Last I checked, the programmable device simulator was woefully inadequate when simulating complex tag trees--not even supporting the full stop character as a folder separator (necessary for AB Logix and Omron NJ/NX emulation). Has this changed in recent months?

I appreciate the quick reply.

Simulation would be great, I imagine, if you had a lot of homogenous device types. Alas, I do not. I’m reasonably certain any solution along these lines is just impractical with the varied device types we’ll be supporting. I envy whoever can manage it.

As I understand it then, the suggestion is to have gateways(we have multiple locations) send their data to MQTT broker/s and then subscribe the gateway back to the same data in order to have “identical” connections between environments? I guess there are some wicked high-performance brokers out there so I’m not worried about breaking whatever VM that lives on, but it would seem an administrative burden to send every tag to a broker and back. I’ll have to dig into this a bit because it seems like it would also interfere with a how I structure tags and providers, since splitting stuff up just makes the config more complex.

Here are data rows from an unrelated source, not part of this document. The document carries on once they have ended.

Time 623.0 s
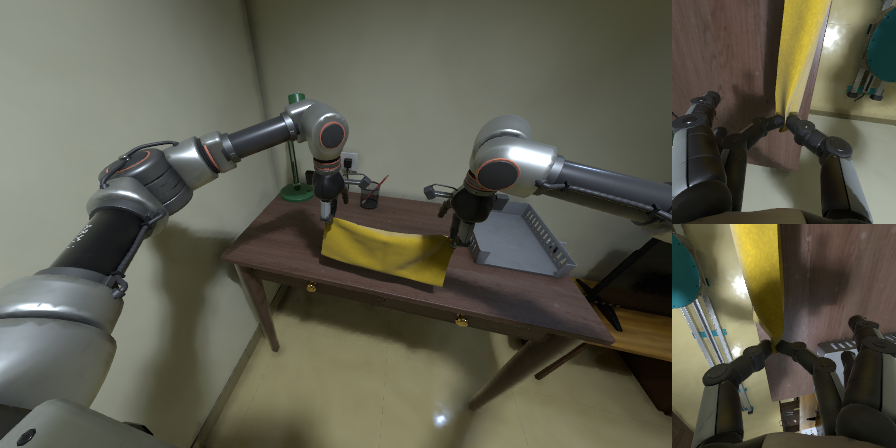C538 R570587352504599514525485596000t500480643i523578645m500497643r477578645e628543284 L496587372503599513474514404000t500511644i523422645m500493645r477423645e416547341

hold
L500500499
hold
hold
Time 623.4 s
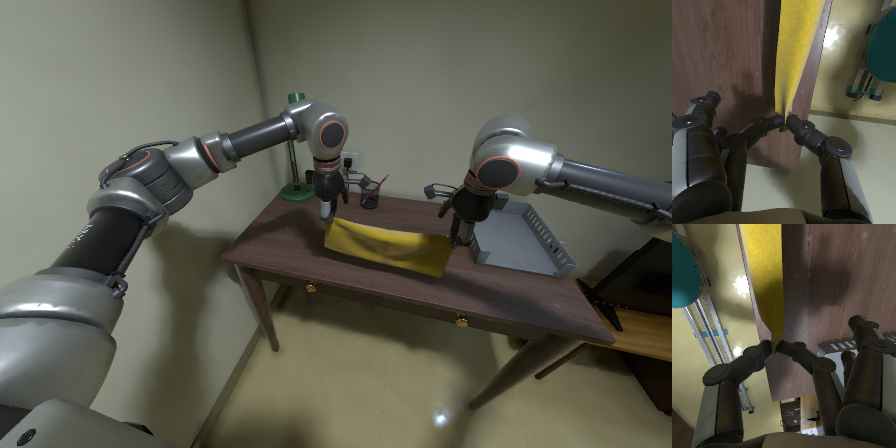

I hadn’t thought of the Gateway Network increasing load on production, I assumed sharing those tags wasn’t significant relative to anything else I’d do with them. Bad assumption, glad I checked it.

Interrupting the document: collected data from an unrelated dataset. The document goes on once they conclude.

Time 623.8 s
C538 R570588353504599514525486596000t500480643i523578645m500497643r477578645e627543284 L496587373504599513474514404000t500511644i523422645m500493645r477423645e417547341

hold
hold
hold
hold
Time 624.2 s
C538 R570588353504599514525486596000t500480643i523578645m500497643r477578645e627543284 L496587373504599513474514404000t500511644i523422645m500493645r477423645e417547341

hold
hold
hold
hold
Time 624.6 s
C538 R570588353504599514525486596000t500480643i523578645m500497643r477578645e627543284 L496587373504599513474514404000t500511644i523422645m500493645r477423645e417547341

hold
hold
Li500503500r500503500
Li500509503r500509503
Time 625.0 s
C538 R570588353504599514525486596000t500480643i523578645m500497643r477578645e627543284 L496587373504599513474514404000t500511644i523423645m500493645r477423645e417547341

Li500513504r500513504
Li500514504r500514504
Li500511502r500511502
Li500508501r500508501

Much to think about, thanks again

Coming back about this after talking internally, I had a couple more questions.

  1. In order for the MQTT suggestion to separate concerns, I would need to deploy a dedicated MQTT broker of some description, would I not? I’m not particularly bothered by that but we’re trying to make sure the idea we believe we have is consistent with the recommendation.

  2. Because we have multiple production facilities, each of which we want to equip with an Ignition gateway to manage their needs, I’m inclined to think we’d want to deploy brokers at each location and then bridge them back to a central broker that the dev server could subscribe to. This would help avoid giving local applications trouble when the connection to the central broker is not stable. Does this sound reasonable? I’m trying to capture the benefits you’re espousing without losing some of our goals in the mix.

  3. This would require MQTT Transmission on every Prod gateway and MQTT Engine on every gateway in the landscape, correct? I’ve had a hard time nailing down the distinction in terms of overlapping functions.

Thanks for your help!

  1. Yes, you are correct. You can use our MQTT Distributor or any 3rd party MQTT broker.
  2. Yes, this is reasonable. In order to keep the solution isolated at the production facility you will have to have a local MQTT broker. You can leverage MQTT Transmission along with MQTT Engine to retransmit to a central broker.
  3. Yes, correct. The MQTT Transmission module publishes tag values as they change. The MQTT Engine creates a tag provider, discovers the tags, and builds tags for you. That way you can use the tags for display or history or whatever. MQTT Engine can write back to tags but it doens’t transmit tag data. So, in this case MQTT Engine would discover the tags and you would use MQTT Transmission to retransmit them to another broker.